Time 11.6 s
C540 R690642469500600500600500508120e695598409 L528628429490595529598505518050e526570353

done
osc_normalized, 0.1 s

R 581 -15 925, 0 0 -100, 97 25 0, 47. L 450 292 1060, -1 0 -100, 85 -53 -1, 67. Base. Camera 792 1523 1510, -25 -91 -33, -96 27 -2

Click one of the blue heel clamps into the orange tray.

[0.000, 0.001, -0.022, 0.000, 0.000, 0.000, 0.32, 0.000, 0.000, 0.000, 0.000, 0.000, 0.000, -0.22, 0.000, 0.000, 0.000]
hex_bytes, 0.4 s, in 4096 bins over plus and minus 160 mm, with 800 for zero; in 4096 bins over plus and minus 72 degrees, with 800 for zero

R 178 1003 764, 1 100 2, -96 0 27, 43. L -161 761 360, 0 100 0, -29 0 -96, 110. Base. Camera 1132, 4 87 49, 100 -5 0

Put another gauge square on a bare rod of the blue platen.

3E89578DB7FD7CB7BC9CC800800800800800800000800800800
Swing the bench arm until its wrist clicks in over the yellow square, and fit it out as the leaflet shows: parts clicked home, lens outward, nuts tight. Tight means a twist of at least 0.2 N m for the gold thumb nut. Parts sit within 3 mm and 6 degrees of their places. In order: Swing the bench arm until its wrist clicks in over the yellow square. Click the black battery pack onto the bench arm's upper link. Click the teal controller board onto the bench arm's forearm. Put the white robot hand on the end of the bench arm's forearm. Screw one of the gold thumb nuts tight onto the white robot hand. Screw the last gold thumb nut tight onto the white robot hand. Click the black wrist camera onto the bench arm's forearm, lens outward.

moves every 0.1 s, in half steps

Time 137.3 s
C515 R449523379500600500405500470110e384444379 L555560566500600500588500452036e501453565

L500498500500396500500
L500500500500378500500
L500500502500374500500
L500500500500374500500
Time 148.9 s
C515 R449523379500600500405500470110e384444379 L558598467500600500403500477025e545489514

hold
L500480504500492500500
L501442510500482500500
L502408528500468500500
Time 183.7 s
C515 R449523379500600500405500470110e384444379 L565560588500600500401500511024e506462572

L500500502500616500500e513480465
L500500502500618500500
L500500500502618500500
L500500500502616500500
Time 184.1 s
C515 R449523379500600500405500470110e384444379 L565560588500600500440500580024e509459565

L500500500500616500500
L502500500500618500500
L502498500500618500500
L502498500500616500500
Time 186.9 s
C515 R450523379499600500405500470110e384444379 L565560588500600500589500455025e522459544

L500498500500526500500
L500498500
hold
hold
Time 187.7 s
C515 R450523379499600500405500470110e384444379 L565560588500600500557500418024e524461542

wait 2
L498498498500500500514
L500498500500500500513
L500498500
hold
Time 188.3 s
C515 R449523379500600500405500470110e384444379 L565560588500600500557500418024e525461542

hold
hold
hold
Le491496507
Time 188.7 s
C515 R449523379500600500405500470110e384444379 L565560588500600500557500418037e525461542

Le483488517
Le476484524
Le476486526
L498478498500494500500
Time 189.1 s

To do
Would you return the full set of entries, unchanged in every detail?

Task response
Time 11.6 s
C540 R690642469500600500600500508120e695598409 L528628429490595529598505518050e526570353

done
osc_normalized, 0.1 s

R 581 -15 925, 0 0 -100, 97 25 0, 47. L 450 292 1060, -1 0 -100, 85 -53 -1, 67. Base. Camera 792 1523 1510, -25 -91 -33, -96 27 -2

Click one of the blue heel clamps into the orange tray.

[0.000, 0.001, -0.022, 0.000, 0.000, 0.000, 0.32, 0.000, 0.000, 0.000, 0.000, 0.000, 0.000, -0.22, 0.000, 0.000, 0.000]
hex_bytes, 0.4 s, in 4096 bins over plus and minus 160 mm, with 800 for zero; in 4096 bins over plus and minus 72 degrees, with 800 for zero

R 178 1003 764, 1 100 2, -96 0 27, 43. L -161 761 360, 0 100 0, -29 0 -96, 110. Base. Camera 1132, 4 87 49, 100 -5 0

Put another gauge square on a bare rod of the blue platen.

3E89578DB7FD7CB7BC9CC800800800800800800000800800800
Swing the bench arm until its wrist clicks in over the yellow square, and fit it out as the leaflet shows: parts clicked home, lens outward, nuts tight. Tight means a twist of at least 0.2 N m for the gold thumb nut. Parts sit within 3 mm and 6 degrees of their places. In order: Swing the bench arm until its wrist clicks in over the yellow square. Click the black battery pack onto the bench arm's upper link. Click the teal controller board onto the bench arm's forearm. Put the white robot hand on the end of the bench arm's forearm. Screw one of the gold thumb nuts tight onto the white robot hand. Screw the last gold thumb nut tight onto the white robot hand. Click the black wrist camera onto the bench arm's forearm, lens outward.

moves every 0.1 s, in half steps

Time 137.3 s
C515 R449523379500600500405500470110e384444379 L555560566500600500588500452036e501453565

L500498500500396500500
L500500500500378500500
L500500502500374500500
L500500500500374500500
Time 148.9 s
C515 R449523379500600500405500470110e384444379 L558598467500600500403500477025e545489514

hold
L500480504500492500500
L501442510500482500500
L502408528500468500500
Time 183.7 s
C515 R449523379500600500405500470110e384444379 L565560588500600500401500511024e506462572

L500500502500616500500e513480465
L500500502500618500500
L500500500502618500500
L500500500502616500500
Time 184.1 s
C515 R449523379500600500405500470110e384444379 L565560588500600500440500580024e509459565

L500500500500616500500
L502500500500618500500
L502498500500618500500
L502498500500616500500
Time 186.9 s
C515 R450523379499600500405500470110e384444379 L565560588500600500589500455025e522459544

L500498500500526500500
L500498500
hold
hold
Time 187.7 s
C515 R450523379499600500405500470110e384444379 L565560588500600500557500418024e524461542

wait 2
L498498498500500500514
L500498500500500500513
L500498500
hold
Time 188.3 s
C515 R449523379500600500405500470110e384444379 L565560588500600500557500418024e525461542

hold
hold
hold
Le491496507
Time 188.7 s
C515 R449523379500600500405500470110e384444379 L565560588500600500557500418037e525461542

Le483488517
Le476484524
Le476486526
L498478498500494500500
Time 189.1 s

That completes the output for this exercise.